Those Solo Walks
Pondering the Therapeutic Nature of Walking

Now and then, I have occasion to walk through town in the early morning, houses still sleepy-eyed, shops not yet open, a certain kind of light. A gardener looks up and nods, or a dog-walker passes, but the streets are mostly empty. I stop to marvel at a burst of bougainvillea, or the way the mountains loom in the distant haze above the rooftops and steeples. A cat peers out a window through an opening in the drapes, the shadows of wrought-iron gates make patterns on the sidewalk, a blackbird poses by a bright-red door. Sometimes aromas of coffee and bakery goods tug at me, but I stride along, enjoying the loveliness of Santa Barbara waking up, grateful to be present.
More typically, my walks are country treks, wanders along dirt roads and grassy hillsides, cattle grazing in the distance. One recent morning, the road was hemmed with emerald. Borders of green grass had sprung up in the aftermath of rain, now iridescent in the sunlight, and I stopped in my tracks to delight in it. I imagined my sister Marlene standing next to me, her honey-colored hair awash in sunshine, and my brother Eddie, a little boy again, running on ahead.
Yes, I look like I am walking alone, but I am often accompanied by my beloved dead, the usual cast of characters. They never saw the likes of this. I inhabit a world of wonders, and it isn’t fair that their landscapes were so constrained and their troubles so excessive — and so, I bring them with me. Time slips around and sense is suspended, and we float freely in another realm. I know it’s probably wishful thinking, but for an instant the wish is fulfilled, and it’s no less real or more ephemeral than everything else.

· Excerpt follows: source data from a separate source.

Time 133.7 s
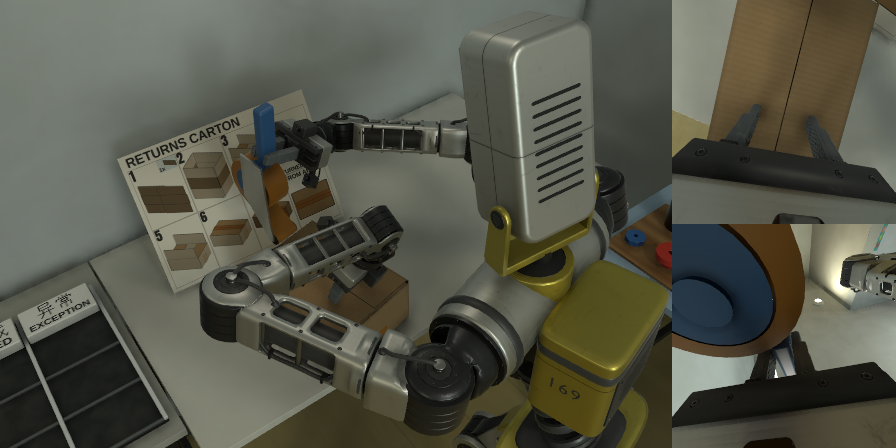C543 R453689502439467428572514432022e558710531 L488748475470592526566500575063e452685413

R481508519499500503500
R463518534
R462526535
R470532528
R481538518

My solo walks are therapy, a time to cavort with ghosts, talk to trees, and let my mind roam freely. I have my best ideas while walking. I agree with Rebecca Solnit when she writes (in her book Wanderlust: A History of Walking), “Thinking is generally thought of as doing nothing in a production-oriented society, and doing nothing is hard to do. It’s best done by disguising it as doing something, and the something closest to doing nothing is walking.”

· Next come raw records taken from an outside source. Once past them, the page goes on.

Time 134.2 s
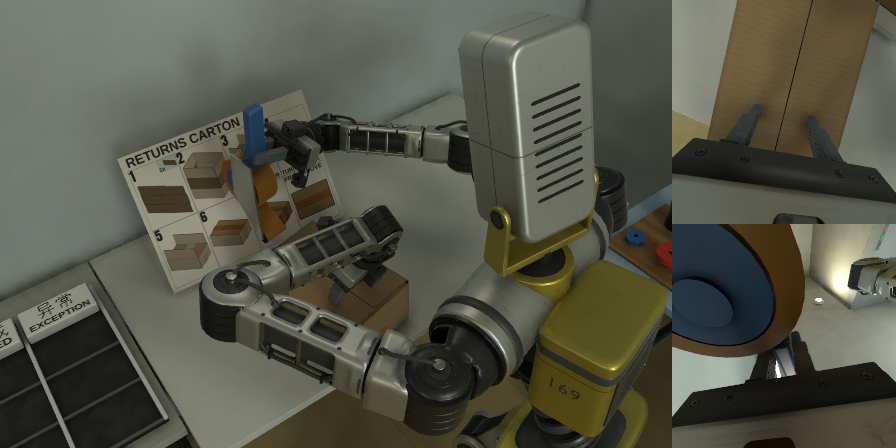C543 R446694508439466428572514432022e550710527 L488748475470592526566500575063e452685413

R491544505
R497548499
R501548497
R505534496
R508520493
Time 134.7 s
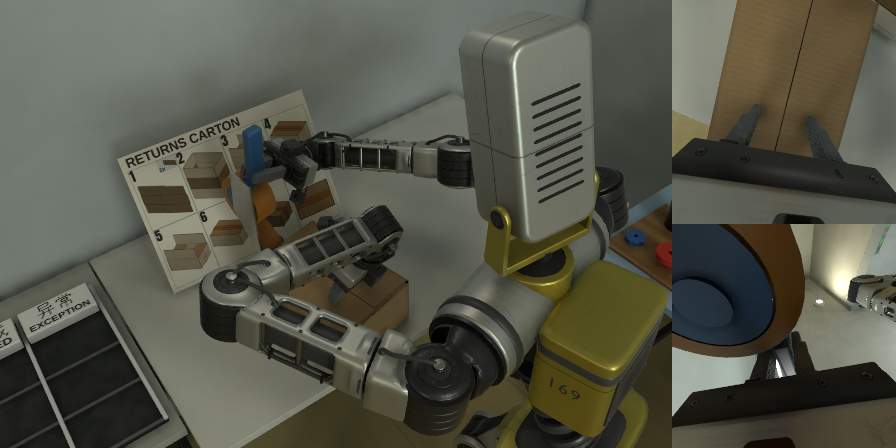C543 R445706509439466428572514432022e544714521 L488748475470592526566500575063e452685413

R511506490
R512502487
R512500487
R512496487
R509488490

It’s true: Walking looks a lot like doing nothing, a lot like killing time (I like that concept). Walking is peaceful motion, quiet engagement with the landscape, and stream-of-consciousness delivered from within and without. It is, as Solnit says, a way of “knowing the world through the body and the body through the world.”
Thoughts and characters intrude at will during a walk, or sometimes I intentionally conjure them up. Occasionally I start out with specific topics in my head, like what to include in the book I’m supposed to be writing, or why I feel so unsettled about a certain interaction, or how to live a meaningful life. Yeah, that last one is a biggie, but I don’t avoid it.
Lately, as the uphill becomes steeper and the heat feels hotter, I remember that I’m old. Not ancient, but getting there. In fact, I’ve been watching myself aging, and it’s a fascinating and humbling experience. As I walk, I ponder how best to navigate this segment of my life. One of the best responses I’ve ever read to that question is from Bertrand Russell.
He writes, “Make your interests gradually wider and more impersonal, until bit by bit the walls of the ego recede, and your life becomes increasingly merged in the universal life. An individual human existence should be like a river — small at first, narrowly contained within its banks, and rushing passionately past rocks and over waterfalls. Gradually the river grows wider, the banks recede, the waters flow more quietly, and in the end, without any visible break, they become merged in the sea, and painlessly lose their individual being.”
Maybe that’s why walking lends itself so gracefully to becoming old. It’s the outside-ness of it, the step-by-step acquaintance and interaction with the physical world, with the universe that will eventually absorb us.
It reminds me of another quote, a beautiful realization by Willa Cather, one of my favorite writers: “That is happiness; to be dissolved into something complete and great. When it comes to one, it comes as naturally as sleep.”
That’s how I feel sometimes when walking. My self-absorption diminishes, and I’m truly looking outward, not as a separate entity but a stardust speck in the whole epic spectacle, a part of it all, right where I should be. And I may look solo, but my dead will have joined me, and I am every age I ever was, and maybe none at all.
It doesn’t last. It’s just a spell.
Then again, it may be a glimmer of some greater merging to come.